Like other electronic library catalogs, the ESTC preserves its data in Machine-Readable Cataloging (MARC) format. MARC is widely used in library catalogs, providing an international standard for recording information about books and other materials and presenting it to catalog users. MARC was and is designed to allow computers to exchange information and present it in human-readable form; it was never intended to store data in a form that computers could use or process. The redesigned ESTC will be built around databases that store and make accessible its data for computational use and that can transform that data into the MARC format (or other library standards) for reuse in library systems.
Granulating Existing Data
Where applicable, data currently in the ESTC will be more finely “granulated” to improve searching. For example, a work with the publication date range of 1750-1760 will specify all years within that range so that searching “1752” retrieves the record. Similarly, data within the imprint field (place, publishers and date of publication) will be separated out so that unique elements can be searched and linked to other data sources (“Linked Data” below).
Collecting New Types of Data
We hope to be able to collect information that is not currently available in the ESTC (whether it is supported in the MARC format or not) and that will be of use to researchers. For example, a date of publication suggested by outside sources that differs from that in the imprint.
The survey at the end of this blog asks you to suggest other kinds of information about a work to collect.
When possible, individual database entries will be linked to outside resources, such as the Library of Congress authority file, the Virtual International Authority File, Wikipedia, etc. Moving to a linked data model will allow the ESTC to incorporate information from other projects and make ESTC data amenable for re-use by those projects. For example, armed with the appropriate VIAF identifier, the ESTC could “grab” and present information about Thomas Middleton from other sites using the same identifier, and as ESTC records related to Middleton’s works were updated, those hypothetical websites would be able to present the most current information from the ESTC at all times.

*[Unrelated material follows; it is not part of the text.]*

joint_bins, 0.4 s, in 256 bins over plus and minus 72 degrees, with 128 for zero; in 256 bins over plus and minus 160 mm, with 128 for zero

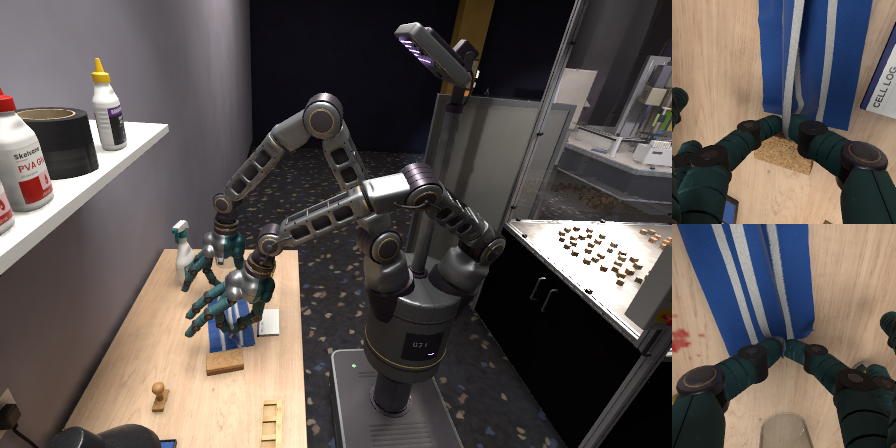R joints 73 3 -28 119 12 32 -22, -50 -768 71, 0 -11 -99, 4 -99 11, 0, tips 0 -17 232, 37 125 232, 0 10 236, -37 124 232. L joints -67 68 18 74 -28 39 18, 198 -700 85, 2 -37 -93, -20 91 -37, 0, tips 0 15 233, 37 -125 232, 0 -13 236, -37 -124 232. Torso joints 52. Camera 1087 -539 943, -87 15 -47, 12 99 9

Some entries will not have external authority records that the ESTC can link to, and for those, the ESTC will establish authority records that users can curate and other projects can link to (see “Curating”).
The ESTC will periodically index openly-accessible URLs in ESTC records to which it has access (both legally and technically), and make that full text searchable (see “Searching”).
Researchers will be able to download discrete bits of data as well as entire records. For example, one might look for all works by Daniel Defoe published between 1700 and 1750 and then retrieve the publishers associated with those works. Research projects will be able to access the ESTC through an API to capture data for reuse.